Here, we conclude the error was harmless insofar as the statements D'Agostino sought to introduce were contained within the police report admitted in evidence upon D'Agostino's offer.5 Presumably, the judge considered the statements in reaching his decision.6

To the extent that we have not specifically addressed any of plaintiff's remaining arguments, we find them to be without sufficient merit to warrant a discussion in a written opinion. R. 2:11-3(e)(1)(E).

Affirmed.

1 Plaintiff does not appeal regarding the non-payment claim as it appears to have been resolved between the parties.

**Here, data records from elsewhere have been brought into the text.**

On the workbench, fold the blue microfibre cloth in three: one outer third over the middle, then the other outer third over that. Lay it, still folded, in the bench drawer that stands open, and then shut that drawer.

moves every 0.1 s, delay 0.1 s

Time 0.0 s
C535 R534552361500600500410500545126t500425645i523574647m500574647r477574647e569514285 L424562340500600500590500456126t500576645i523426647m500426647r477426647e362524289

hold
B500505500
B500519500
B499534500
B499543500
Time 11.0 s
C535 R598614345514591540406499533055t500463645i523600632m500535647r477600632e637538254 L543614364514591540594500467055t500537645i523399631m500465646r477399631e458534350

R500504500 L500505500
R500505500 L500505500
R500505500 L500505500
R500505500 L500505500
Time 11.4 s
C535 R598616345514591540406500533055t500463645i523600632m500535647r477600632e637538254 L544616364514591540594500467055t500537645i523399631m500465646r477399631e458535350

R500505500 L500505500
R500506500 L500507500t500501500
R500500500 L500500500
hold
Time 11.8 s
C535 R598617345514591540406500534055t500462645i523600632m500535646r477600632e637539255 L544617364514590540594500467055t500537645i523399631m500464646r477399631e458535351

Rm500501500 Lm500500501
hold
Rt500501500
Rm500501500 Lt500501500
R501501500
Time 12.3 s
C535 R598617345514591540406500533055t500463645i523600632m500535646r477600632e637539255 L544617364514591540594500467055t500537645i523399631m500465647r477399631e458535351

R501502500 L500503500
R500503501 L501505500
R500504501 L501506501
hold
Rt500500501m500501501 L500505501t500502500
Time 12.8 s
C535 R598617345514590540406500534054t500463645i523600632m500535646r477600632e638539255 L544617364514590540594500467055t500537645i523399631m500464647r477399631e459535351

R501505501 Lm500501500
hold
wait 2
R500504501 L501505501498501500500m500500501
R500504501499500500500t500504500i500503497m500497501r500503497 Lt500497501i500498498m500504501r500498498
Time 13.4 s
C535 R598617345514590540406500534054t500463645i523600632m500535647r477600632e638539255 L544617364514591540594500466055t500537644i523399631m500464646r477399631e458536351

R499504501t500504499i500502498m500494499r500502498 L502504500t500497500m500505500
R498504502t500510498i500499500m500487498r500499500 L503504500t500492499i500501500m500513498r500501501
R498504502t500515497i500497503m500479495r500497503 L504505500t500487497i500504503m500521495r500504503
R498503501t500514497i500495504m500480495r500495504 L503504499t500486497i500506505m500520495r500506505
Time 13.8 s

2 The report was marked as a plaintiff's exhibit in evidence at trial. Notwithstanding its hearsay content, there was no objection to its admission. See N.J.R.E. 802.

3 Although not plead as defamation, we consider the claim of a false statement to local police as one sounding in that tort.

4 D'Agostino sought to testify regarding statements made by Jon which, upon objection, was ruled inadmissible as hearsay.

5 On appeal, neither party has argued that the police report's admission was erroneous.

6 While we agree with the decision to dismiss reached by the judge, a more detailed statement of reasons would have been preferable in effectuating appellate review.